Pineski wrote briefly about the region's volatile and sometimes controversial history.
And I'll use Callie's writing here to summarize this a little bit. I found it interesting,
but hopefully it makes sense the way I say it here. So.
That can be said of an entire report. Yeah, that's true.
I'm not understanding anything you've said.
There is, because yeah, I mean, I'm going to breeze over centuries of a region changing hands,
being conquered and taken over by different parties.

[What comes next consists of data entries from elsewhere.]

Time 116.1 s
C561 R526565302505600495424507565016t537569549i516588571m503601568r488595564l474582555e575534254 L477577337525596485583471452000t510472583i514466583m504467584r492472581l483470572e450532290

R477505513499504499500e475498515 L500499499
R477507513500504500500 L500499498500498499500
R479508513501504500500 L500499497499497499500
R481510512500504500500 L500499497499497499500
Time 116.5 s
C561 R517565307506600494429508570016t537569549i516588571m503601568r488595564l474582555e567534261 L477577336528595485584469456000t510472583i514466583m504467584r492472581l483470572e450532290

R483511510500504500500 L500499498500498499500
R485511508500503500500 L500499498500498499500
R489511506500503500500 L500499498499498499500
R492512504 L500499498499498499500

And these things are kind of complex.
Yeah.
And, you know, maybe a little, it's like a, you're breezing through, it's a recap.
Oh, that's what we need.
It's a previously on Manchuria.
It's previously on, I love a previously on.
So.
Bloopers and I'm happy.
It's Jay Pineski writes,
Manchuria has a long history of conquering and.

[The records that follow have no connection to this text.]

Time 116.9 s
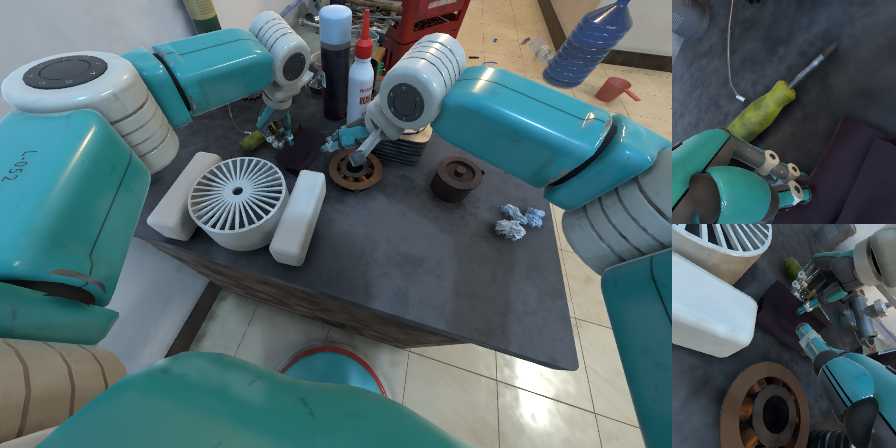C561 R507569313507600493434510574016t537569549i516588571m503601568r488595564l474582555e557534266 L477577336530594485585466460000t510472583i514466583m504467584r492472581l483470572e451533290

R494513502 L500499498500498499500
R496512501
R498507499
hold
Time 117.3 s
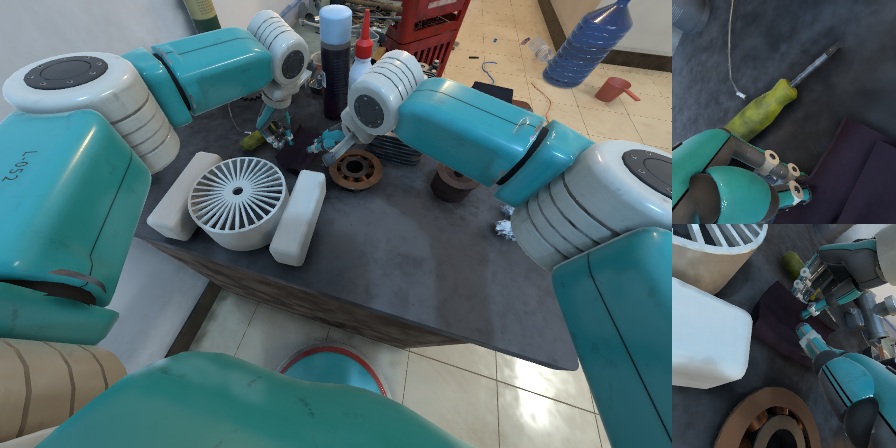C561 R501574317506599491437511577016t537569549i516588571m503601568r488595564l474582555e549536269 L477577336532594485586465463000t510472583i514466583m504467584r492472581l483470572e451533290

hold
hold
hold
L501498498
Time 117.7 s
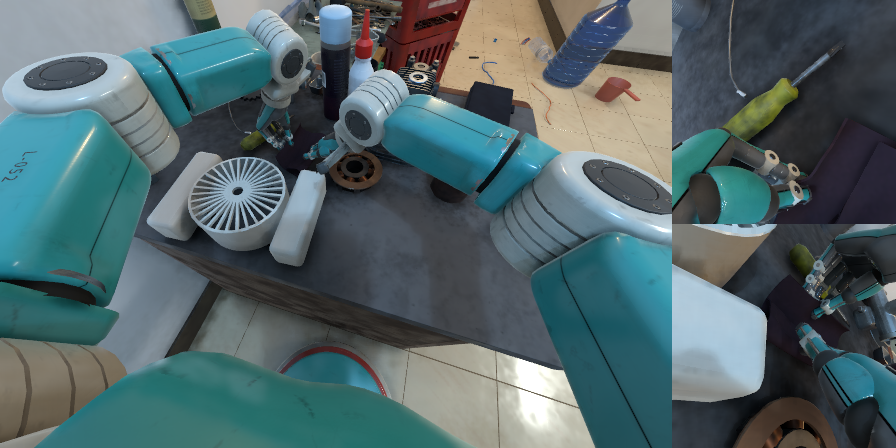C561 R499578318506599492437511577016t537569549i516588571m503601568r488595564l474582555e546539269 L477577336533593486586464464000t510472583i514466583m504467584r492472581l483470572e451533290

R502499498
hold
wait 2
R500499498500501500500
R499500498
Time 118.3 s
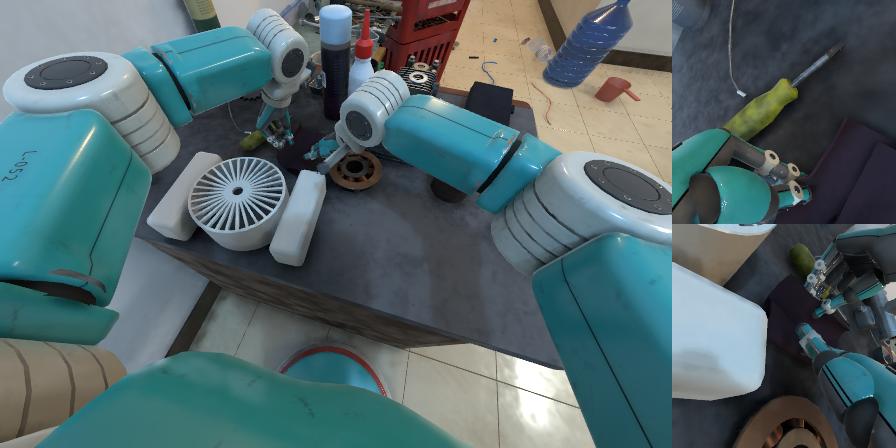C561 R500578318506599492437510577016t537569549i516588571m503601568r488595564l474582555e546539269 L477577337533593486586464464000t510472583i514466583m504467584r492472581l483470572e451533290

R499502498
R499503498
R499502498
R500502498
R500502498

being conquered by its southwestern neighbor China.
The name Manchuria or Manchuria is controversial in itself.
Like all these, when a pizza land is being fought over and both sides have a different name for it.
I heard pizza land.
This pizza land.
That's controversial.
Yeah.
Which, I mean, Italy takes all the credit for it, but actually Manchuria is pizza land.
Wow.
That's the controversy.
So the name comes from the European adoption of the.

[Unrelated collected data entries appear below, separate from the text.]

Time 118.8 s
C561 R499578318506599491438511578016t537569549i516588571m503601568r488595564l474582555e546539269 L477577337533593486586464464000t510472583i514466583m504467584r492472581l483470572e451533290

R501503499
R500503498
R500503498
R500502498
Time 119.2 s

Japanese name Manchu, which the Japanese began to use in the 19th century. Imperial Japan wanted
to pry that area free from Chinese influence, which are what we're talking about. The so-called
Manchu people themselves, as well as the Chinese did not use this term, though, and is considered
by some problematic, given its connections with Japanese imperialism. Chinese sources generally call
it the northeast or the three northeast provinces. I mean, that's the English translation,
obviously. Nonetheless, Manchuria is still considered to be the standard name for
northeastern China in the English language, which is, you know, classic English language, isn't it?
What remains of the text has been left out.